廊下で待機していると、病室のドアがスライドして、アッシュとの会話を終えたノワリーが出て来た。ソエルの側までやって来た彼は、少しだけ名残惜しそうな顔をしていた。
「すまないが、私はこれで失礼する」
「付き合ってくださって、ありがとうございました。用事ですか?」
「ああ。婚約者の墓参りだ」
ノワリーの顔に、暗い影が浮かんだ。訊いてはいけなかったのかもしれない。
「……すみません。余計なことを訊きました」
「謝る必要はない。また、基地で会おう」
「はい」
ソエルの肩を叩いたノワリーは、エレベーターの中に姿を消した。ノワリーの背中を見送って512号室へ戻る。窓際のベッドにアッシュはいた。窓の外を眺めていた横顔が動き、静かな表情が微笑みを形作った。心が洗われるような気がして、ソエルも綺麗な微笑みを返した。
「……よぉ」
「お久し振りです」
「立ち話もなんだ。座れよ」
アッシュが顎で椅子を指し示した。ソエルは頷き、ベッドの側に椅子を引き寄せて座った。近くで見るアッシュの顔は、聖者のように穏やかだった。白い肌がより白い。少し痩せたんじゃないか。ソエルは鞄からラッピングされた箱を取り出した。メアリィからのお見舞いだ。少しでもいい。元気な顔を見せてほしかった。

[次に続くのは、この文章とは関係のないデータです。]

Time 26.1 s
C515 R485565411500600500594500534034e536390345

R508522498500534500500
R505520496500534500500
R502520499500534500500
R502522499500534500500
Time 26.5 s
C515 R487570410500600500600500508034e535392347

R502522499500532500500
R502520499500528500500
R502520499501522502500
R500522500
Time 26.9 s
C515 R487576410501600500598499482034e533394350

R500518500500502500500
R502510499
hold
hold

「これ、メアリィさんからです。手作りのアップルパイです」
「へぇ……器用だな」箱を開けたアッシュは、感心したようにパイを眺めている。
「これは、基地の皆さんから」
四角い色紙には、面積一杯のメッセージが書かれていた。アッシュのために、基地にいるパイロットや整備士たちに頼んで書いてもらった物だ。中でも面白いのが、怪獣みたいに火を吹くアッシュの似顔絵だった。
「ファック。何だよ、この似顔絵。ちっとも似てねぇじゃねぇか」
不満を零しつつも、アッシュは嬉しそうに笑っていた。一番最後にとっておきのプレゼントを。ソエルは青い花束を渡した。
「私からです」
花束を受け取ったアッシュは目を細め、空の色を映した花を見つめていた。
「……綺麗な花だな。何て言うんだ?」
「ブルースターです。アッシュ君、青色好きかなって思って」
「大好きな色だ。そう言えば、アレックスは来てるのか?」
「アレックスさんは、実家に帰ってます。アッシュ君によろしくって」
査問会のことと、ソエルたちの処分のことは言わなかった。これ以上、アッシュに心配をかけさせたくなかった。
「……皆に、迷惑をかけちまったな」
「迷惑だなんて……そんなことないです」
会話が途切れ、沈黙が子守唄を歌う。カーテンが風にはためいて陽光の海を泳ぎ、白い波を描く。アッシュが正面からソエルを見つめた。紫色の瞳の奥に、強い決意の光が揺れている。
「……ソエル、オレは、しばらくチームから抜けようと思う。空から離れて、自分を見つめ直したいんだ」
彼の言葉にソエルは驚かなかった。アッシュがそう告げることを予感していたからだ。
「……はい」
「オレの中に眠るマナをよく知ってから、戻ろうと思う」
「……はい」
「今までのオレは、空に焦がれすぎて……苦しかった。自暴自棄になってたんだ」
「……はい」
「お前、何にも言わねぇのかよ。はいばっかりじゃねぇか」
「アッシュ君がそう言うの、分かってましたから」
「何だよ、それ」
「待ってます。アッシュ君が戻って来るまで、ずっと……」
ソエルは何も言えなかった。
涙で言葉が詰まり、出てこなかった。
何を話そうかずっと考えていたのに、人魚姫が泡になった時のように言葉が散っていく。溶けていく。三百年経たないと、散った言葉は帰ってこないのだろうか。
「……ファック」
アッシュが手を伸ばし、ソエルを引き寄せた。
華奢な身体が精一杯ソエルを抱き締める。
濃紺の髪が頬に触れ、
心臓の鼓動が伝わり、
溶け合い、
一つの音楽になった。
ゆるやかなアンダンテ。
空を飛んでいる時の風を切る音が蘇る。
「もう、空で死にたいなんて言わねぇから。待ってろよ」
「……うん」
耳元で優しくアッシュが囁く。
ソエルの背中を撫でる手は、雲のように柔らかい。
ソエルはゆっくりと目を閉じた。
閉じた目の中に、
大好きな、
澄み切った青空が広がった。
遥か頭上に広がるのは、スカイブルーの空。
その空を貫くように、一筋の飛行機雲が走っている。
アッシュは眩しそうに目を細め、蒼穹の空を見上げた。
「オレは必ず戻る。だから、それまで墜とされんじゃねぇぞ、ソエル」
アッシュは静かに呟いた。
その言葉が、今も空を駆けるソエルに届くと信じて。
呟きは風に乗り、空の向こうに飛んでいった。